The competitive landscape for deposits in Uzbekistan is also being shaped by generational dynamics that favour digital-first platforms. Younger consumers — who represent a disproportionately large share of Uzbekistan’s demographic profile — are significantly more likely to open and manage savings accounts through a mobile app than through a branch visit. For this demographic, the product that occupies the primary position on their smartphone’s banking app shortlist is also the product into which they are most likely to direct their savings. TBC Salom’s strong penetration of the younger consumer market, through its digital-first design and its compelling cashback and interest features, gives TBC Bank Uzbekistan a structurally advantaged position in capturing the savings balances of the generation that will dominate Uzbekistan’s economy over the next two to three decades.

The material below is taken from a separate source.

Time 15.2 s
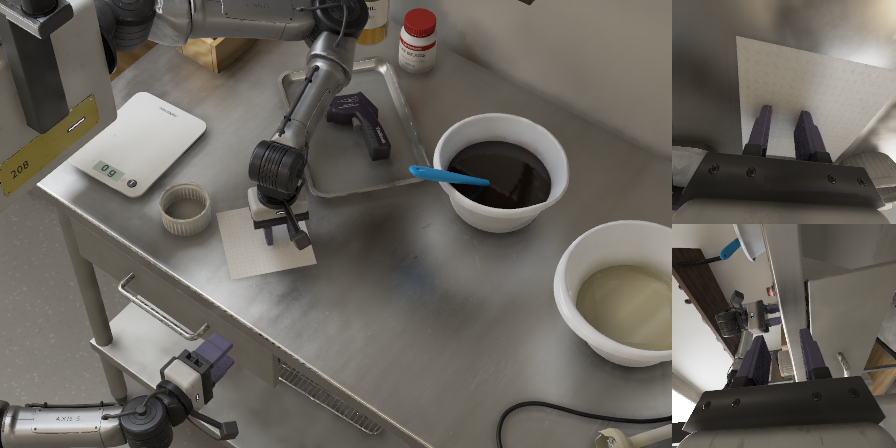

As TBC Salom’s user base matures — with early adopters accumulating longer track records and progressively higher incomes — the product’s contribution to the deposit base is likely to grow significantly from its current 4% of total deposits. Users who began their TBC banking relationship through TBC Salom will naturally gravitate toward TBC’s structured deposit products as their savings grow, their financial sophistication increases, and their income trajectories make longer-term savings commitments more practical. The bank’s investment in making TBC Salom the most compelling entry-level banking product in the market today is therefore also an investment in the quality and composition of its future deposit franchise.